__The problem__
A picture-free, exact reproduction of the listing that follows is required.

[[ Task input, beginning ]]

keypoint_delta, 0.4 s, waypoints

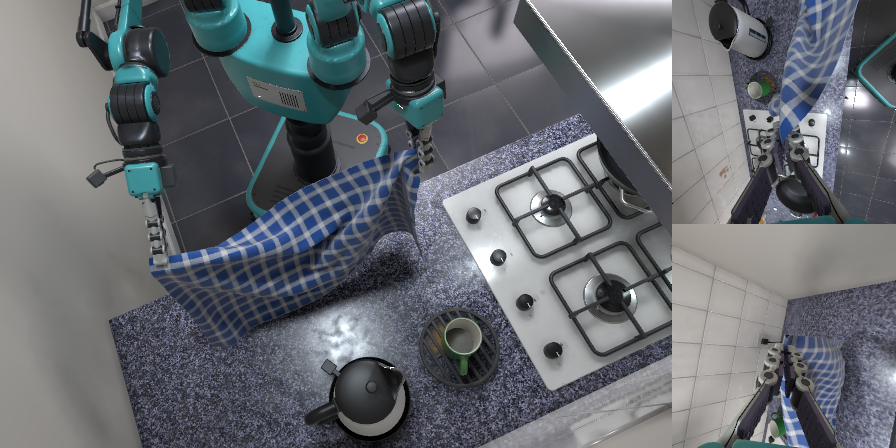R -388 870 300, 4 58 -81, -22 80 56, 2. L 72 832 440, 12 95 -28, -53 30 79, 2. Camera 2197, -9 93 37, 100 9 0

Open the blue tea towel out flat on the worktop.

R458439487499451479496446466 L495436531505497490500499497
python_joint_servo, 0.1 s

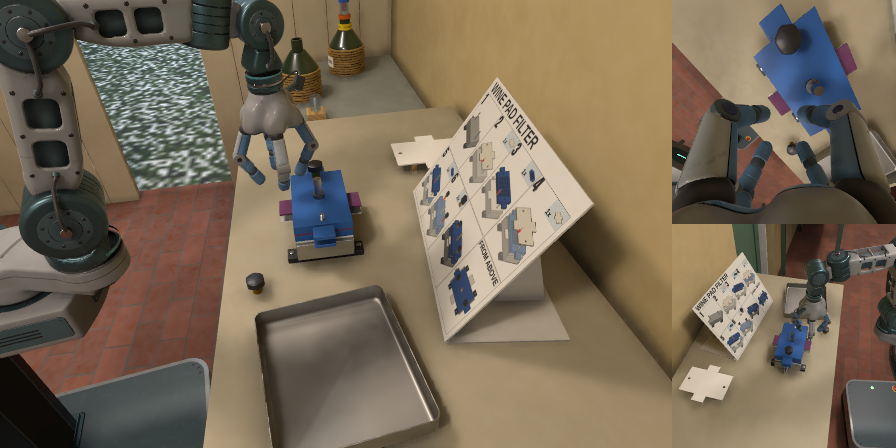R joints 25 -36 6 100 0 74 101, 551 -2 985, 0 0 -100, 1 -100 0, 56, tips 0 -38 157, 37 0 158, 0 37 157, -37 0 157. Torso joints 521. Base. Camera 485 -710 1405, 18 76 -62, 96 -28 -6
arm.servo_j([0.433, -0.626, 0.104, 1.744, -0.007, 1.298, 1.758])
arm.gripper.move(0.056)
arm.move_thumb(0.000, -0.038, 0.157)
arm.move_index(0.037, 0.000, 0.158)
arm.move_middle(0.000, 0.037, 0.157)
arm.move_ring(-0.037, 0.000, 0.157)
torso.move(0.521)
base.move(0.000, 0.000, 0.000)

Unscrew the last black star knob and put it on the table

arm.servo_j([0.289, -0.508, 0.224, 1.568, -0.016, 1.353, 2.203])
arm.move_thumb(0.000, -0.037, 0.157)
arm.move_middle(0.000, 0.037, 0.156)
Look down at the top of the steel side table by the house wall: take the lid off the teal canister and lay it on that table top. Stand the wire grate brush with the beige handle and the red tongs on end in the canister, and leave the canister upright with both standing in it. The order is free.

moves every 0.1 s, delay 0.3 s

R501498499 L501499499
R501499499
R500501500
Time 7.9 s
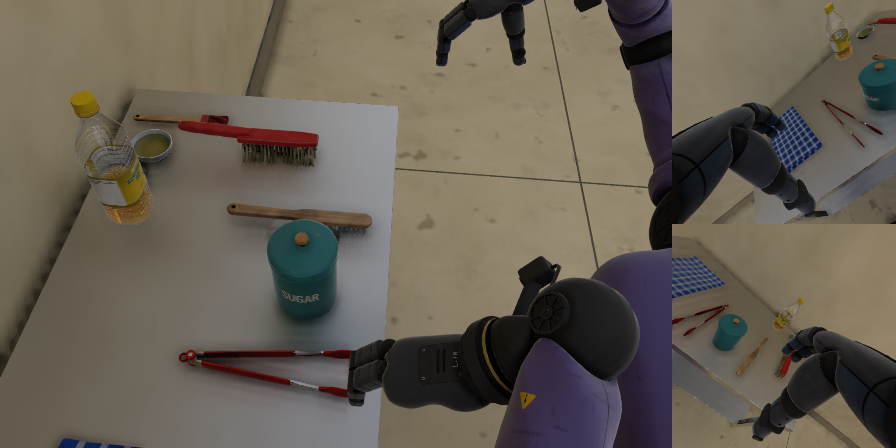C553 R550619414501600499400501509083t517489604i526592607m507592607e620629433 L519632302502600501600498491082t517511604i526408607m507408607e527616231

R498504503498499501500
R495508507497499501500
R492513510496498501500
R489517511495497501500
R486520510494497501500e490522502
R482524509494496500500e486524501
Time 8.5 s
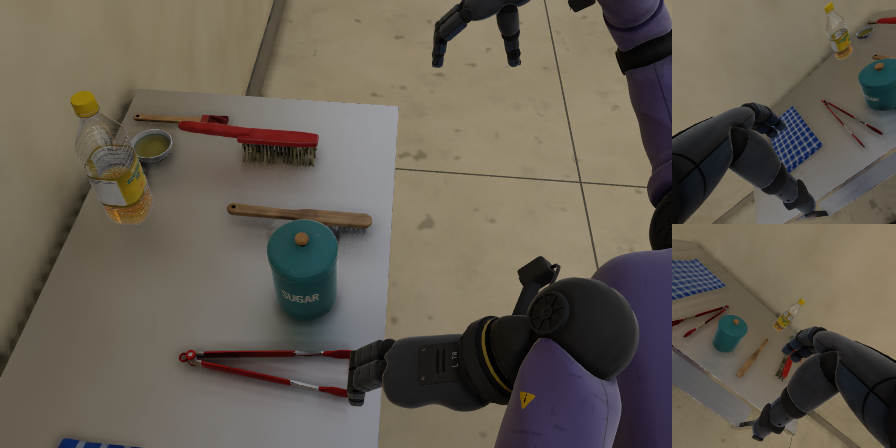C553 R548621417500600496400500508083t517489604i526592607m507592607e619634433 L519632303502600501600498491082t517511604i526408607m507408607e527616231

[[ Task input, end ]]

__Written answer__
keypoint_delta, 0.4 s, waypoints

R -388 870 300, 4 58 -81, -22 80 56, 2. L 72 832 440, 12 95 -28, -53 30 79, 2. Camera 2197, -9 93 37, 100 9 0

Open the blue tea towel out flat on the worktop.

R458439487499451479496446466 L495436531505497490500499497
python_joint_servo, 0.1 s

R joints 25 -36 6 100 0 74 101, 551 -2 985, 0 0 -100, 1 -100 0, 56, tips 0 -38 157, 37 0 158, 0 37 157, -37 0 157. Torso joints 521. Base. Camera 485 -710 1405, 18 76 -62, 96 -28 -6
arm.servo_j([0.433, -0.626, 0.104, 1.744, -0.007, 1.298, 1.758])
arm.gripper.move(0.056)
arm.move_thumb(0.000, -0.038, 0.157)
arm.move_index(0.037, 0.000, 0.158)
arm.move_middle(0.000, 0.037, 0.157)
arm.move_ring(-0.037, 0.000, 0.157)
torso.move(0.521)
base.move(0.000, 0.000, 0.000)

Unscrew the last black star knob and put it on the table

arm.servo_j([0.289, -0.508, 0.224, 1.568, -0.016, 1.353, 2.203])
arm.move_thumb(0.000, -0.037, 0.157)
arm.move_middle(0.000, 0.037, 0.156)
Look down at the top of the steel side table by the house wall: take the lid off the teal canister and lay it on that table top. Stand the wire grate brush with the beige handle and the red tongs on end in the canister, and leave the canister upright with both standing in it. The order is free.

moves every 0.1 s, delay 0.3 s

R501498499 L501499499
R501499499
R500501500
Time 7.9 s
C553 R550619414501600499400501509083t517489604i526592607m507592607e620629433 L519632302502600501600498491082t517511604i526408607m507408607e527616231

R498504503498499501500
R495508507497499501500
R492513510496498501500
R489517511495497501500
R486520510494497501500e490522502
R482524509494496500500e486524501
Time 8.5 s
C553 R548621417500600496400500508083t517489604i526592607m507592607e619634433 L519632303502600501600498491082t517511604i526408607m507408607e527616231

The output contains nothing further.